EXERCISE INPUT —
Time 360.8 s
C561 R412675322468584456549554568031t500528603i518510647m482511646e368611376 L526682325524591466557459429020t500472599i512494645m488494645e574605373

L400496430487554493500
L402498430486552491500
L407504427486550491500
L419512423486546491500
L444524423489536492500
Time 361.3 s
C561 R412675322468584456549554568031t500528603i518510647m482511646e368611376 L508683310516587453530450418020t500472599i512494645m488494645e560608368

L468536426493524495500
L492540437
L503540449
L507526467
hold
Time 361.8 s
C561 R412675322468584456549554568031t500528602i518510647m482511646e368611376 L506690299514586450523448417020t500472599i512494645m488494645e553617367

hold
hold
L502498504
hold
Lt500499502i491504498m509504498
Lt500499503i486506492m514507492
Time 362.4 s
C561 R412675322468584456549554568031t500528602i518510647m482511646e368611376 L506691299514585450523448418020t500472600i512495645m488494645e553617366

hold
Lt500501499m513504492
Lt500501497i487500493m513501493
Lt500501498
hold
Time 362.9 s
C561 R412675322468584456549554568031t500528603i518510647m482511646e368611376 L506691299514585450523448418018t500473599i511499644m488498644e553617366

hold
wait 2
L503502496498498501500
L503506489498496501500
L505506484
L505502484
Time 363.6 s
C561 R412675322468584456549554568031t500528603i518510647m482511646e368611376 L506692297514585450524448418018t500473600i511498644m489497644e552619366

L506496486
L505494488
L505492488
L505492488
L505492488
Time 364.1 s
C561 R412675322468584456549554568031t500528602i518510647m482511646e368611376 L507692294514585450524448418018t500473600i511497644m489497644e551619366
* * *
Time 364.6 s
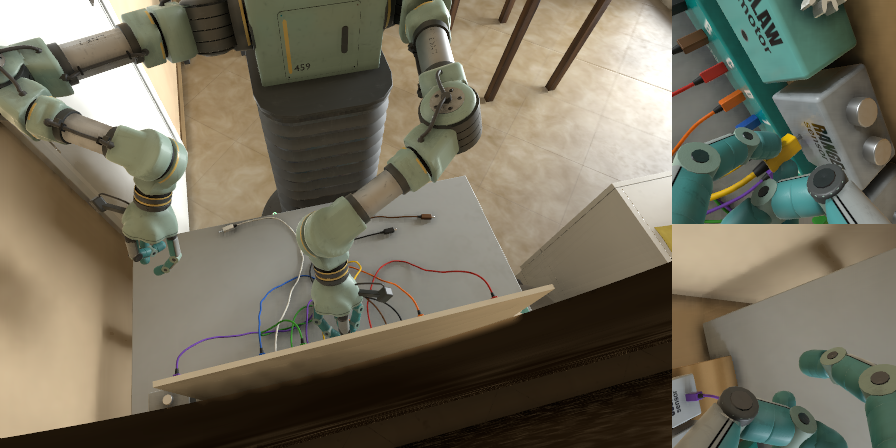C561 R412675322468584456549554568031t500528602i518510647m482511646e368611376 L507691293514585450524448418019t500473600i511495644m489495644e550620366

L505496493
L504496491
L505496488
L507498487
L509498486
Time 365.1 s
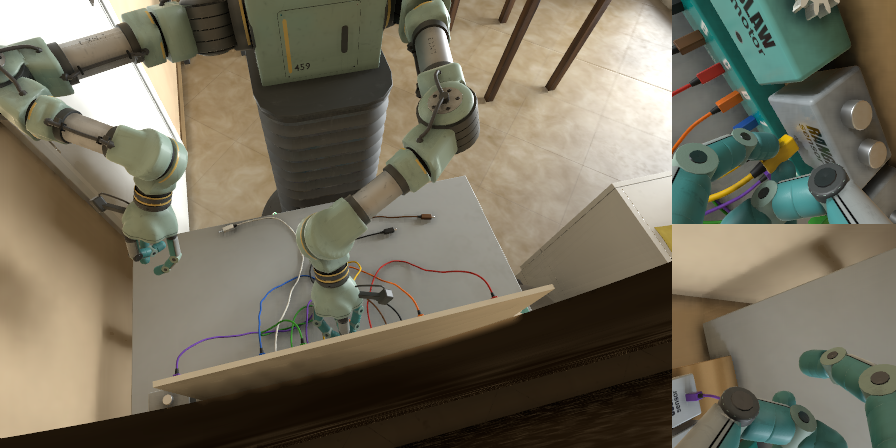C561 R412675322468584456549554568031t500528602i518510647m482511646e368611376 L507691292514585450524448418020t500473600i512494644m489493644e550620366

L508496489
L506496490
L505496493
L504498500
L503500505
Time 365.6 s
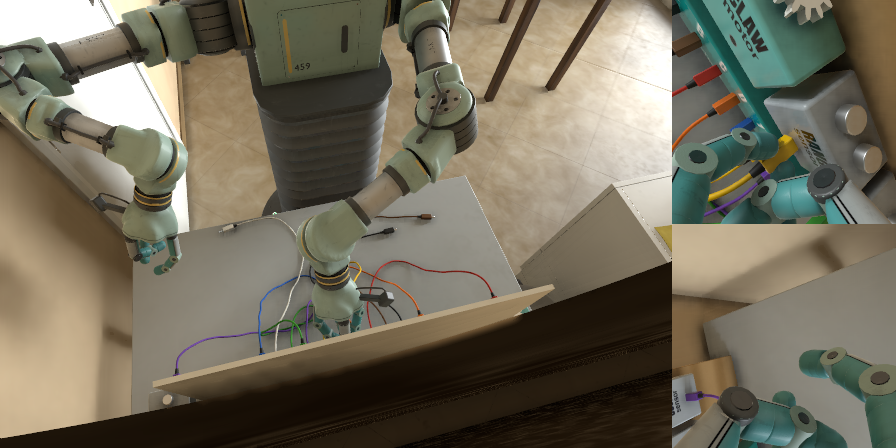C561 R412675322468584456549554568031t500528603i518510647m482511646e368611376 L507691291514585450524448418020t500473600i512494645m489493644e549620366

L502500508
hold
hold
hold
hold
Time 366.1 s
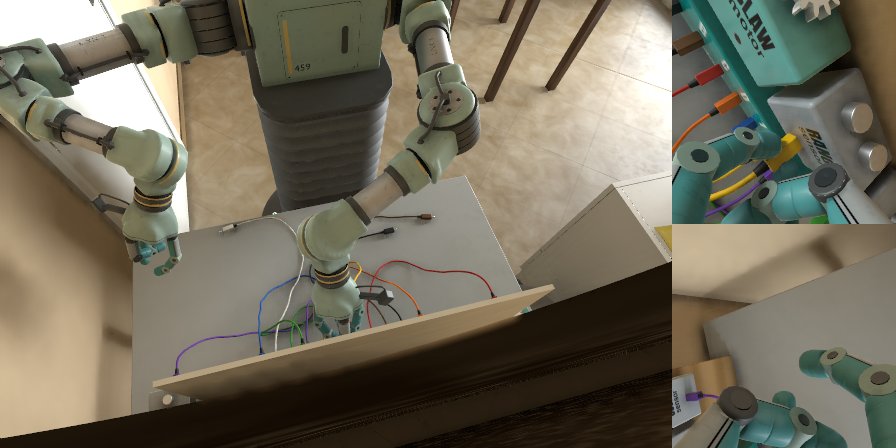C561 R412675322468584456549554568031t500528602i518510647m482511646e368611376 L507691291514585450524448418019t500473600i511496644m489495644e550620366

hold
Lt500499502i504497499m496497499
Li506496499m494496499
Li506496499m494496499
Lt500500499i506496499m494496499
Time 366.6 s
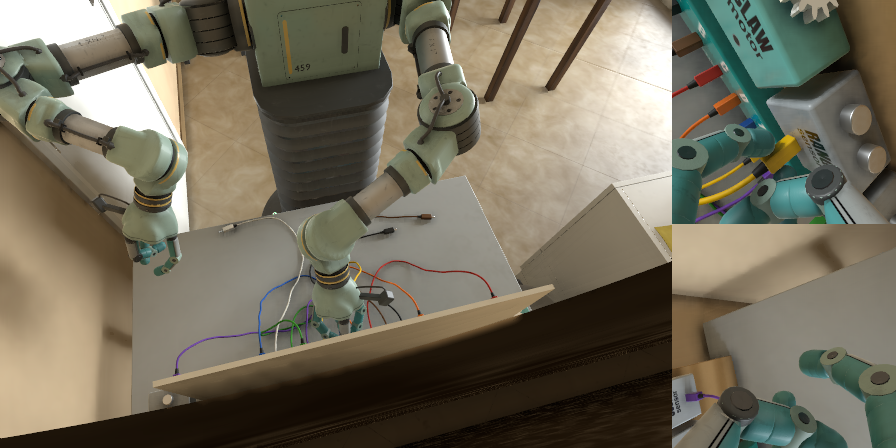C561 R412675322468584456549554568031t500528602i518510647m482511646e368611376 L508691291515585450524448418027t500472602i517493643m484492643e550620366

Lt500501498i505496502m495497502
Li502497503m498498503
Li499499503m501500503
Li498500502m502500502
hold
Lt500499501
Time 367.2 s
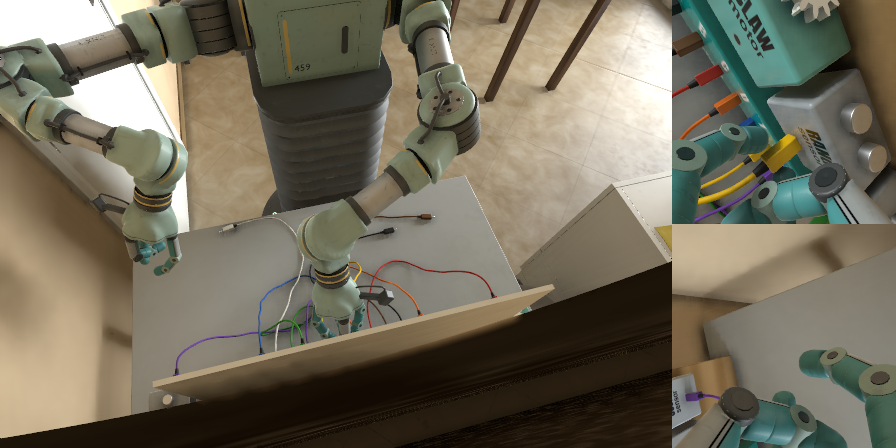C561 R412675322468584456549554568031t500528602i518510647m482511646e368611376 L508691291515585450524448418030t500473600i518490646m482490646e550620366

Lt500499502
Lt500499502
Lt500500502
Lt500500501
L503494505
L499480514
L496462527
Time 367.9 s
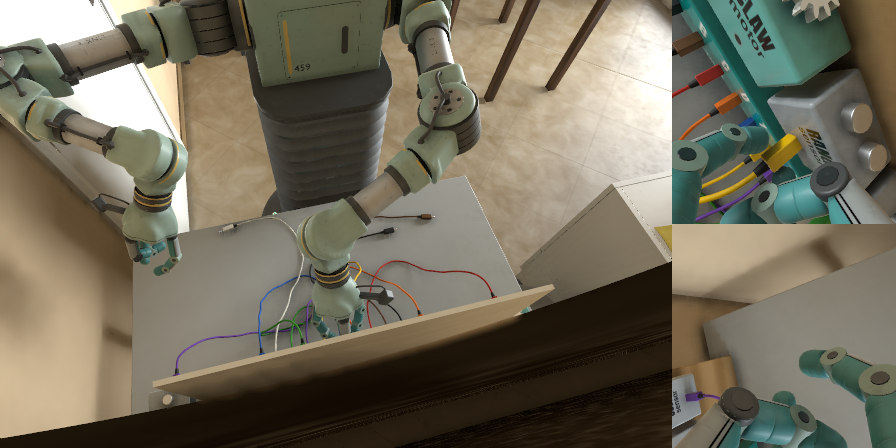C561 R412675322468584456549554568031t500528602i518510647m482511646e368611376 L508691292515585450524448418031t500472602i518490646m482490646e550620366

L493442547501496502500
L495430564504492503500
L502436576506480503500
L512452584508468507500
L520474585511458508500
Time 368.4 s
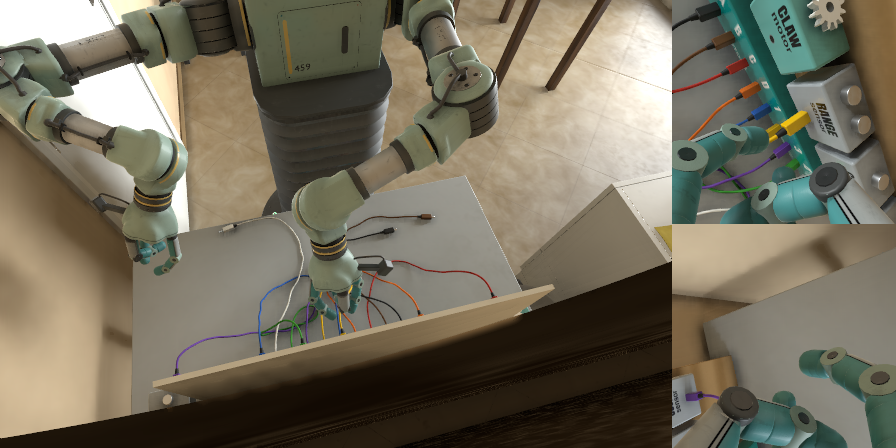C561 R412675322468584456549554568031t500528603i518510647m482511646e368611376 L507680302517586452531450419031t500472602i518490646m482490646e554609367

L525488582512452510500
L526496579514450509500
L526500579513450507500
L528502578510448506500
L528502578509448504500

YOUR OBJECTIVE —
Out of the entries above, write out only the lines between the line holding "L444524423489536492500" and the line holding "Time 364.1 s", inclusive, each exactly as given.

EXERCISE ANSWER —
L444524423489536492500
Time 361.3 s
C561 R412675322468584456549554568031t500528603i518510647m482511646e368611376 L508683310516587453530450418020t500472599i512494645m488494645e560608368

L468536426493524495500
L492540437
L503540449
L507526467
hold
Time 361.8 s
C561 R412675322468584456549554568031t500528602i518510647m482511646e368611376 L506690299514586450523448417020t500472599i512494645m488494645e553617367

hold
hold
L502498504
hold
Lt500499502i491504498m509504498
Lt500499503i486506492m514507492
Time 362.4 s
C561 R412675322468584456549554568031t500528602i518510647m482511646e368611376 L506691299514585450523448418020t500472600i512495645m488494645e553617366

hold
Lt500501499m513504492
Lt500501497i487500493m513501493
Lt500501498
hold
Time 362.9 s
C561 R412675322468584456549554568031t500528603i518510647m482511646e368611376 L506691299514585450523448418018t500473599i511499644m488498644e553617366

hold
wait 2
L503502496498498501500
L503506489498496501500
L505506484
L505502484
Time 363.6 s
C561 R412675322468584456549554568031t500528603i518510647m482511646e368611376 L506692297514585450524448418018t500473600i511498644m489497644e552619366

L506496486
L505494488
L505492488
L505492488
L505492488
Time 364.1 s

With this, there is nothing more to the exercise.